Provincial / State sides
- Years: Team / Apps / (Points)
- 2006–2007: Wellington
- 2008: Taranaki

National sevens team
- Years: Team /  / Comps
- 2008: New Zealand /  / 1

= Alex Tulou =

NZ international rugby union player

Alex Tulou (born March 21, 1987, in Faga'alu, American Samoa) is a rugby union footballer, currently playing in the top French professional rugby competition, the Top 14, for Montpellier. He joined Montpellier in 2011. His usual position is number eight or Flanker.

==Career==
Alex started his school boy rugby at Hastings Boys' High School in the province of Hawkes Bay, New Zealand. He was quickly identified as an up-and-coming young player with tremendous strength, ball skills and speed.

Tulou started his career with the Taranaki in the National Provincial Championship and the Hurricanes in the Super 14. During this time he had a trial for the New Zealand 7's team.
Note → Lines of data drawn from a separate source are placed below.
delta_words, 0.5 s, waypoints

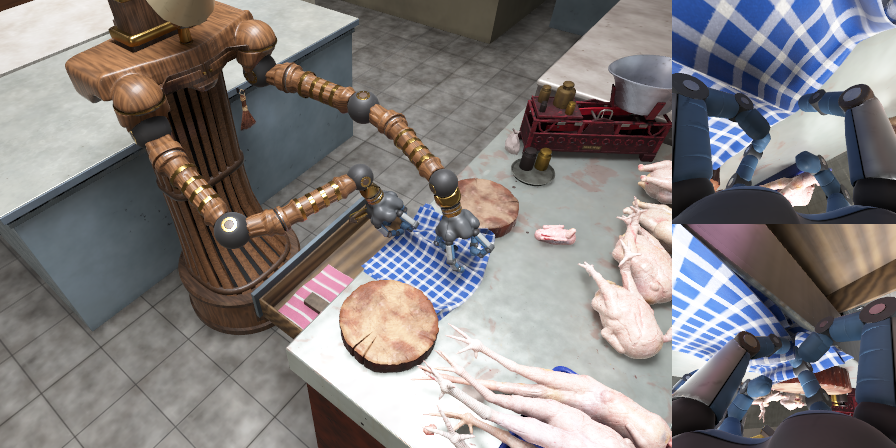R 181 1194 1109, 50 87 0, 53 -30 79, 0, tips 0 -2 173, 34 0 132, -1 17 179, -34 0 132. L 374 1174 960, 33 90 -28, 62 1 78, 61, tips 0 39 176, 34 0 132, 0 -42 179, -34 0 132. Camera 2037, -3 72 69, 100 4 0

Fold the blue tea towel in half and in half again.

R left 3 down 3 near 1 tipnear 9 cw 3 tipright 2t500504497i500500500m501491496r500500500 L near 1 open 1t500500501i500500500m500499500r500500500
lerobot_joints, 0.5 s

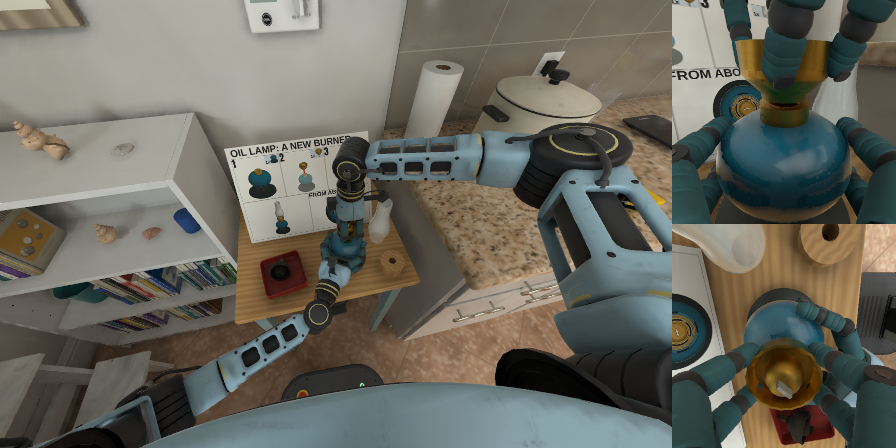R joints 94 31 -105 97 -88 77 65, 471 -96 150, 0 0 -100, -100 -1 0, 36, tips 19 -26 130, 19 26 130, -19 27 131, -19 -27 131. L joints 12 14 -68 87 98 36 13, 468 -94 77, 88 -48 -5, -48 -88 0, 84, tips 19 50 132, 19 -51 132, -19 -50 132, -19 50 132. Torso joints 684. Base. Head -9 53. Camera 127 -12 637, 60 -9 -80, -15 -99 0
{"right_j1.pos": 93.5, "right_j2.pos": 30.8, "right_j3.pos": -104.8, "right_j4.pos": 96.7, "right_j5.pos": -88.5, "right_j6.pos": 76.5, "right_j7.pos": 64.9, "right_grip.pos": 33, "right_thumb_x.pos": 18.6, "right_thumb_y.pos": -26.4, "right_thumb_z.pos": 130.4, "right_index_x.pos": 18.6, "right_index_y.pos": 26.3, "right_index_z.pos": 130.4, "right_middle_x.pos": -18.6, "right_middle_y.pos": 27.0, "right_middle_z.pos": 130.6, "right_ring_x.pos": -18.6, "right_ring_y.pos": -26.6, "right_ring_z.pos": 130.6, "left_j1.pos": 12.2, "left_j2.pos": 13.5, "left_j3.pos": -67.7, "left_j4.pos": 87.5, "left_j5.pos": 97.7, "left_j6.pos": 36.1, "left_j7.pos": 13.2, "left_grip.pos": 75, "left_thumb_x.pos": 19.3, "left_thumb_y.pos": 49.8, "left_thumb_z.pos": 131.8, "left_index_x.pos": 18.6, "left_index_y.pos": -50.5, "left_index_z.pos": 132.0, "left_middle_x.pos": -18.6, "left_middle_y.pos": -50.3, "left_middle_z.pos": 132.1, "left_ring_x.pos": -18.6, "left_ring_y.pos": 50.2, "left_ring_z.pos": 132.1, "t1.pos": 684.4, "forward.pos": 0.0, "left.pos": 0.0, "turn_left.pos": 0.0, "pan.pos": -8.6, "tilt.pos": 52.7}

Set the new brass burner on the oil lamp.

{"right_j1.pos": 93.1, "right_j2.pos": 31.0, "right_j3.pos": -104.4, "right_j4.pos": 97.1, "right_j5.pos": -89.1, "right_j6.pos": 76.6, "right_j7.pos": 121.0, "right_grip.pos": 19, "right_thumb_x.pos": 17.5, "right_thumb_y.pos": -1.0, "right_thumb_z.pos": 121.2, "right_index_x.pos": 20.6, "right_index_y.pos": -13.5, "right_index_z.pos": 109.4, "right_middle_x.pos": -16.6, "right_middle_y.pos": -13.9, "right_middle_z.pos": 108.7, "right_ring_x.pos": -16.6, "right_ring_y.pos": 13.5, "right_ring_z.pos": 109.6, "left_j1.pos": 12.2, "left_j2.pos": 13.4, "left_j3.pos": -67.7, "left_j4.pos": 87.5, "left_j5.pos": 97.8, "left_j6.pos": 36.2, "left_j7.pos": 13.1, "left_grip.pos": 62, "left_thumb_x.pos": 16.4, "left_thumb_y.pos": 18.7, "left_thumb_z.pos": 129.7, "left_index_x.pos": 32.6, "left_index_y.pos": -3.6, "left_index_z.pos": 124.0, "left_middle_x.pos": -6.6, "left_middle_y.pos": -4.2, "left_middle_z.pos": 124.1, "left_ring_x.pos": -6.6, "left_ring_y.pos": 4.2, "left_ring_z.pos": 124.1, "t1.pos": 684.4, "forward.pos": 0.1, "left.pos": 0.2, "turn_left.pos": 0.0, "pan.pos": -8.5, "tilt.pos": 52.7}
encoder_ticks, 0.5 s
In 2010 he signed a two-year contract to play for Bourgoin in the Top 14. He played 15 Top 14 matches (9 starts and 6 as a replacement) for the club in the 2010/11 season, scoring 3 tries, and 4 matches in the European Challenge Cup, scoring one try.

Following this he signed for Montpellier to replace Jérôme Vallée after he was forced to retire due to injury. He played a further 8 matches for Montpellier in 2010/11 but failed to add to his try tally.

During the 2011/12 season, Tulou established himself as a first team regular for Montpellier, starting 19 of the team's 27 league games at Number 8 and was a replacement for 5 more. He scored 9 tries, including the team's first try in their end of season playoff defeat to Castres. Tulou also played in his first Heineken Cup matches, scoring one try.

In September 2012 it was announced that Tulou had signed a new contract to keep him at Montpellier until 2015.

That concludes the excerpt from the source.